158 / 2021-10-25 14:43:55

Modelling and optimization studies in support of blasting work in the copper ore mines

Finite Element Analysis (FEA),optimization analysis,drilling and blasting

The most common method for excavating copper ore in Polish mining industry is a blasting technique, which involves drilling holes in the mining face.​ Its effectiveness is influenced by many factors, including: ​actual number of holes,​ their relative position,​ charging sequence, etc. Any optimization of this process is extremely difficult as it is almost impossible to obtain any field data other than an amount quantity of rock excavated.​ ​ A solution may be to use computer mechanics methods to simulate the interaction of the blast wave with rock volume and thus describe the process of cracking and fragmentation of the rock [1-3].

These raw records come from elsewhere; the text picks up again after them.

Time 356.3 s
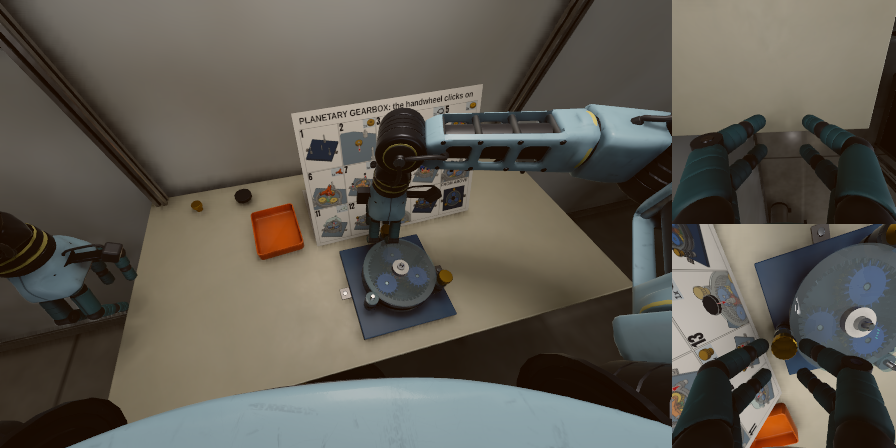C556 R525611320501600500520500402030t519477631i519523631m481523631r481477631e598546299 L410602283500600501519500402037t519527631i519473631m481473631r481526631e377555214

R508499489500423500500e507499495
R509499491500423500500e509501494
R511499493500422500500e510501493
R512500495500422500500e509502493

Numerical studies of the blast-induced fracture and fragmentation of the rock were carried out using Finite Element Method (FEM) and mesh-free Smooth Particle Hydrodynamics (SPH) coupled method with an explicit integration procedure. Massively parallel processing (MPP) LS-Dyna code, which uses explicit central difference time integration, was adopted. In the models previously validated Johnson-Holmquist II (JH-2) constitutive models were used to describe the dolomite behaviour. The parameters responsible for damage and fracture were iteratively obtained based on a proposed drop-weight impact laboratory stand method and numerical simulations [4]. The emulsion HE was described using the Jones-Wilkins-Lee (JWL) equation of state and the High Explosive Burn constitutive model (HEB). All required parameters of the HE used in the mining industry were defined based on the results of a so-called cylindrical test.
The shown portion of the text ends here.